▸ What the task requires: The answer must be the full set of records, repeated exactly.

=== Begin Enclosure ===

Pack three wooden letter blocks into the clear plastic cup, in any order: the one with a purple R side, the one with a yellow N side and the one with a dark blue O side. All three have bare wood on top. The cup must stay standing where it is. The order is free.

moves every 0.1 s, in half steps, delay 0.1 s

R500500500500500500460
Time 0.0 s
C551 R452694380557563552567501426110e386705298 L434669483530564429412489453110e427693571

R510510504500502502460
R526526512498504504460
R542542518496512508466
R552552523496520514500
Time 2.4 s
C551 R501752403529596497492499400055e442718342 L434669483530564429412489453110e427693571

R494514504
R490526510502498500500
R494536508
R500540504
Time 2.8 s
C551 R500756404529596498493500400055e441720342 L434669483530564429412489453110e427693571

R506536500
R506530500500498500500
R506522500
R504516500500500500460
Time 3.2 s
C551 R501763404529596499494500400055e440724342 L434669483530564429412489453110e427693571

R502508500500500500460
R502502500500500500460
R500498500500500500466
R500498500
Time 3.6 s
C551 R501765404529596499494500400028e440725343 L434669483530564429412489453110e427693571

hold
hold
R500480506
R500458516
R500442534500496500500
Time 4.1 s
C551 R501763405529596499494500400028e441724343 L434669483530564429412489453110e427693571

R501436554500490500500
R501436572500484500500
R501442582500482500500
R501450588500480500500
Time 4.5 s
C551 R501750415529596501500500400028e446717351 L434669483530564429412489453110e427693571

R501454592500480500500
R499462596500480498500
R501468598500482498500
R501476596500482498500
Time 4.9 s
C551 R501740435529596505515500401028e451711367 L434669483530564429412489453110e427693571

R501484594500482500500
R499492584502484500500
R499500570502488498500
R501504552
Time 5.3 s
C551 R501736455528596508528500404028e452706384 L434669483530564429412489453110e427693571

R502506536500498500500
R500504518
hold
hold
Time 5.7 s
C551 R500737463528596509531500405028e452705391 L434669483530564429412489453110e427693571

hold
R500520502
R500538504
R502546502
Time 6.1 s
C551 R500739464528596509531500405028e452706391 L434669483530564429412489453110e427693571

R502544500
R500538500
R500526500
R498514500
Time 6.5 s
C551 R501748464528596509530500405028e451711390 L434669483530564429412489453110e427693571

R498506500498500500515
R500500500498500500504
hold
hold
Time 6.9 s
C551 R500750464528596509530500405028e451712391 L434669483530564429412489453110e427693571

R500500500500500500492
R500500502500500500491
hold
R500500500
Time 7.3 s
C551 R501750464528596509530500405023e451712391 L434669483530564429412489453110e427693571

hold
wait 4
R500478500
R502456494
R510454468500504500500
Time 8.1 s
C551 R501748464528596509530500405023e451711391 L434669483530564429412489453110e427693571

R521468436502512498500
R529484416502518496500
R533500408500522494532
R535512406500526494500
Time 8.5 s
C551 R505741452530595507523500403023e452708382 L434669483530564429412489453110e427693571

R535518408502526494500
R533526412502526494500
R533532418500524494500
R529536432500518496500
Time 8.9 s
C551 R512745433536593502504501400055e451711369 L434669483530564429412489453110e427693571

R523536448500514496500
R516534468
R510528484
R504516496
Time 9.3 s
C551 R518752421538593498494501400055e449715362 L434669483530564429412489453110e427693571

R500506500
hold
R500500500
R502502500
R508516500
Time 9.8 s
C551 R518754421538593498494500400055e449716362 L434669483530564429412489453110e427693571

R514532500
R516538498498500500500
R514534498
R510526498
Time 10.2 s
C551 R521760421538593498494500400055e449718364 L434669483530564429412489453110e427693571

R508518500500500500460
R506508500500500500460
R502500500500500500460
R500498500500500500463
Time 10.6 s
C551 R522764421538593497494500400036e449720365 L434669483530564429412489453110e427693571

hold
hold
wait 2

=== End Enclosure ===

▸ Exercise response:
Pack three wooden letter blocks into the clear plastic cup, in any order: the one with a purple R side, the one with a yellow N side and the one with a dark blue O side. All three have bare wood on top. The cup must stay standing where it is. The order is free.

moves every 0.1 s, in half steps, delay 0.1 s

R500500500500500500460
Time 0.0 s
C551 R452694380557563552567501426110e386705298 L434669483530564429412489453110e427693571

R510510504500502502460
R526526512498504504460
R542542518496512508466
R552552523496520514500
Time 2.4 s
C551 R501752403529596497492499400055e442718342 L434669483530564429412489453110e427693571

R494514504
R490526510502498500500
R494536508
R500540504
Time 2.8 s
C551 R500756404529596498493500400055e441720342 L434669483530564429412489453110e427693571

R506536500
R506530500500498500500
R506522500
R504516500500500500460
Time 3.2 s
C551 R501763404529596499494500400055e440724342 L434669483530564429412489453110e427693571

R502508500500500500460
R502502500500500500460
R500498500500500500466
R500498500
Time 3.6 s
C551 R501765404529596499494500400028e440725343 L434669483530564429412489453110e427693571

hold
hold
R500480506
R500458516
R500442534500496500500
Time 4.1 s
C551 R501763405529596499494500400028e441724343 L434669483530564429412489453110e427693571

R501436554500490500500
R501436572500484500500
R501442582500482500500
R501450588500480500500
Time 4.5 s
C551 R501750415529596501500500400028e446717351 L434669483530564429412489453110e427693571

R501454592500480500500
R499462596500480498500
R501468598500482498500
R501476596500482498500
Time 4.9 s
C551 R501740435529596505515500401028e451711367 L434669483530564429412489453110e427693571

R501484594500482500500
R499492584502484500500
R499500570502488498500
R501504552
Time 5.3 s
C551 R501736455528596508528500404028e452706384 L434669483530564429412489453110e427693571

R502506536500498500500
R500504518
hold
hold
Time 5.7 s
C551 R500737463528596509531500405028e452705391 L434669483530564429412489453110e427693571

hold
R500520502
R500538504
R502546502
Time 6.1 s
C551 R500739464528596509531500405028e452706391 L434669483530564429412489453110e427693571

R502544500
R500538500
R500526500
R498514500
Time 6.5 s
C551 R501748464528596509530500405028e451711390 L434669483530564429412489453110e427693571

R498506500498500500515
R500500500498500500504
hold
hold
Time 6.9 s
C551 R500750464528596509530500405028e451712391 L434669483530564429412489453110e427693571

R500500500500500500492
R500500502500500500491
hold
R500500500
Time 7.3 s
C551 R501750464528596509530500405023e451712391 L434669483530564429412489453110e427693571

hold
wait 4
R500478500
R502456494
R510454468500504500500
Time 8.1 s
C551 R501748464528596509530500405023e451711391 L434669483530564429412489453110e427693571

R521468436502512498500
R529484416502518496500
R533500408500522494532
R535512406500526494500
Time 8.5 s
C551 R505741452530595507523500403023e452708382 L434669483530564429412489453110e427693571

R535518408502526494500
R533526412502526494500
R533532418500524494500
R529536432500518496500
Time 8.9 s
C551 R512745433536593502504501400055e451711369 L434669483530564429412489453110e427693571

R523536448500514496500
R516534468
R510528484
R504516496
Time 9.3 s
C551 R518752421538593498494501400055e449715362 L434669483530564429412489453110e427693571

R500506500
hold
R500500500
R502502500
R508516500
Time 9.8 s
C551 R518754421538593498494500400055e449716362 L434669483530564429412489453110e427693571

R514532500
R516538498498500500500
R514534498
R510526498
Time 10.2 s
C551 R521760421538593498494500400055e449718364 L434669483530564429412489453110e427693571

R508518500500500500460
R506508500500500500460
R502500500500500500460
R500498500500500500463
Time 10.6 s
C551 R522764421538593497494500400036e449720365 L434669483530564429412489453110e427693571

hold
hold
wait 2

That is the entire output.